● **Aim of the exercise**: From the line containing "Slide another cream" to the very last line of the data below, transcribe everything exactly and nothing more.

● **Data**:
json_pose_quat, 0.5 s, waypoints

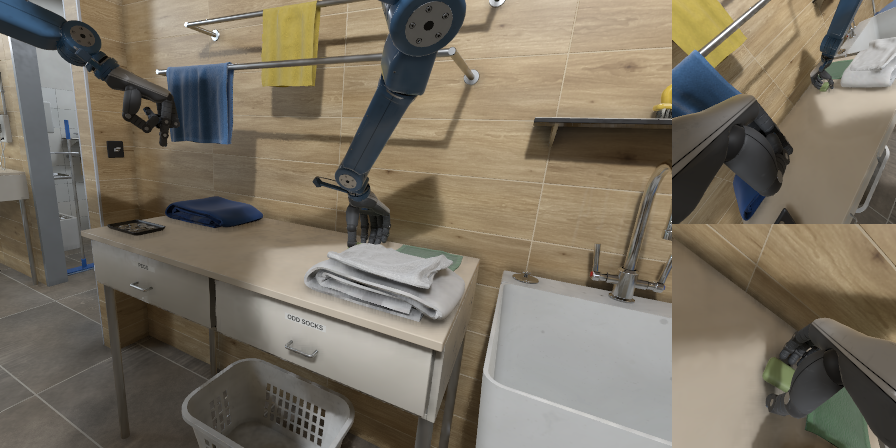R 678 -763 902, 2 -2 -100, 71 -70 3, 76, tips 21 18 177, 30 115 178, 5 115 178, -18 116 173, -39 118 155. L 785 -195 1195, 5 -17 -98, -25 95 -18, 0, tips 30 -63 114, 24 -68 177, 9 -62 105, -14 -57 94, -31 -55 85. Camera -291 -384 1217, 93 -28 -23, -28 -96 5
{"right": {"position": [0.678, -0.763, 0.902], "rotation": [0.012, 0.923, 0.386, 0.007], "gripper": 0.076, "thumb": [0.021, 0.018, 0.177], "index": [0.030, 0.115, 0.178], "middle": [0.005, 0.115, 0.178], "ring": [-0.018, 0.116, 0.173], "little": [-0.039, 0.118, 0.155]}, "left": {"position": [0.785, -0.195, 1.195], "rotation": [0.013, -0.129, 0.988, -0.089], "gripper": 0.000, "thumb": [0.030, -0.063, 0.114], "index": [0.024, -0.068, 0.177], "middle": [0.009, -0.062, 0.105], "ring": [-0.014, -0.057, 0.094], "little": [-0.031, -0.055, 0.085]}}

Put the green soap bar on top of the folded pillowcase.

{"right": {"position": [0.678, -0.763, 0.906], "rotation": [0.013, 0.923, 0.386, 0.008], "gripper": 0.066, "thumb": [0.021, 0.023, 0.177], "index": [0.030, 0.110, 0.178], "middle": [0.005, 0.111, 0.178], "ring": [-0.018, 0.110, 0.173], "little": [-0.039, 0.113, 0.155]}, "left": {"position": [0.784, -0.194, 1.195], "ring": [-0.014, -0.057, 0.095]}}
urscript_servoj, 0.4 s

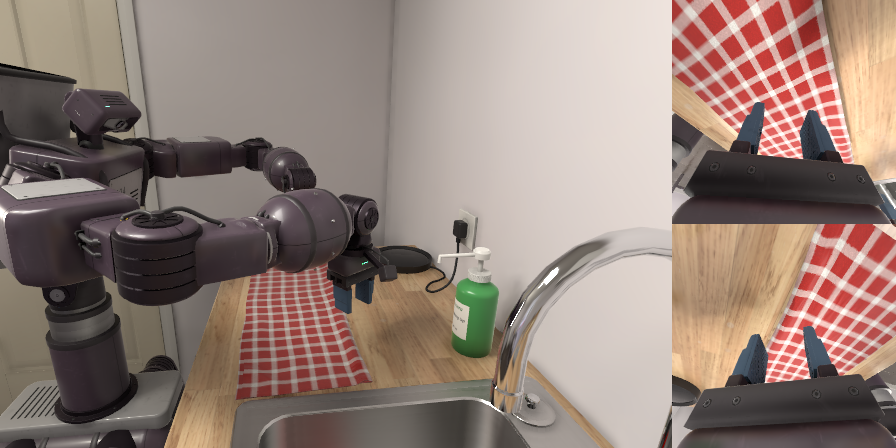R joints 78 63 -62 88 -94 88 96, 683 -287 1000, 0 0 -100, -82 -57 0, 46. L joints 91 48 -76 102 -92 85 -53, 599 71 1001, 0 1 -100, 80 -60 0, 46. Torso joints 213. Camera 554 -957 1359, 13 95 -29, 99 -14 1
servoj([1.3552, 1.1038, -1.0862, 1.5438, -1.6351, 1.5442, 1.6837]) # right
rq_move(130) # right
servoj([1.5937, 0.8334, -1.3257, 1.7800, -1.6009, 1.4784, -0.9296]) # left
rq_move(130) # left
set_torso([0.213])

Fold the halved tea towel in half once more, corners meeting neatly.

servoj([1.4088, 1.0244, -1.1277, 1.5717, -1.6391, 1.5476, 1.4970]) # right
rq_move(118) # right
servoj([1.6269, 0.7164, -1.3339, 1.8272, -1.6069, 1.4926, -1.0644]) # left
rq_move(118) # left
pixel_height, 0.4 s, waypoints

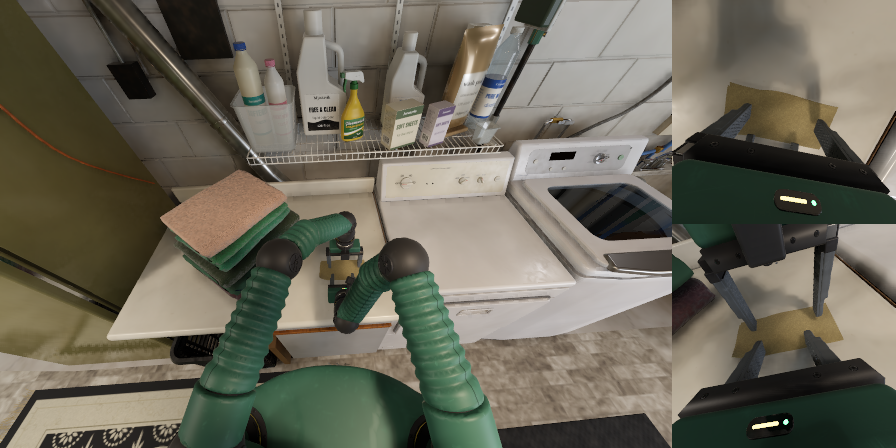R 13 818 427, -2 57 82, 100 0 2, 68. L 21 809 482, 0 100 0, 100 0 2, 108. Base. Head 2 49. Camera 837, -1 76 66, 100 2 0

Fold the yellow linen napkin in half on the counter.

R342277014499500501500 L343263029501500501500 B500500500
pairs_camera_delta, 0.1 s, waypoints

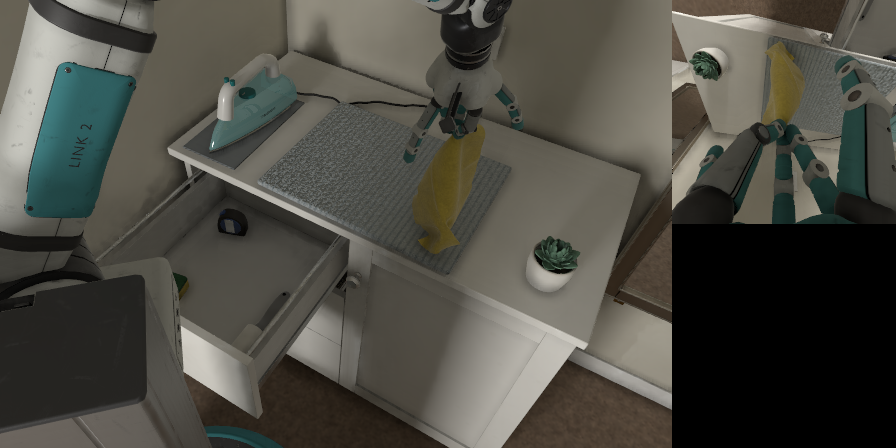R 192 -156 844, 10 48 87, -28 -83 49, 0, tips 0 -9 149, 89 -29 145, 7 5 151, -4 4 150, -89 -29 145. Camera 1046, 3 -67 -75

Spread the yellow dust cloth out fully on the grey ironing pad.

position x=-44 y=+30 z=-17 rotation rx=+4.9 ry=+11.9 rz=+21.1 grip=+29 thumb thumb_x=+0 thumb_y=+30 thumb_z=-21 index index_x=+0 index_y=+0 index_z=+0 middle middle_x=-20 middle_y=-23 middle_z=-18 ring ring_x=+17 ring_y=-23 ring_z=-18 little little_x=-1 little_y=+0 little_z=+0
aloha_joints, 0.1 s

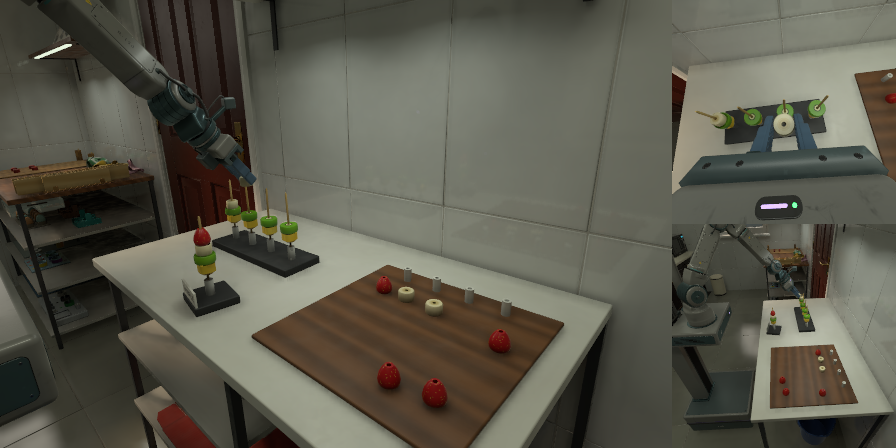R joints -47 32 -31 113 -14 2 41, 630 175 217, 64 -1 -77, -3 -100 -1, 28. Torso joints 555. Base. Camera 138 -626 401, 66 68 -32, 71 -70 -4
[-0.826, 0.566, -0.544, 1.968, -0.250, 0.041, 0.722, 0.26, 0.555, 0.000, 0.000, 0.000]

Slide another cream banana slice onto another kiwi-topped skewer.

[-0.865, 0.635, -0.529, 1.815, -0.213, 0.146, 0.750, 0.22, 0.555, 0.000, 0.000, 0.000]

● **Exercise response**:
Slide another cream banana slice onto another kiwi-topped skewer.

[-0.865, 0.635, -0.529, 1.815, -0.213, 0.146, 0.750, 0.22, 0.555, 0.000, 0.000, 0.000]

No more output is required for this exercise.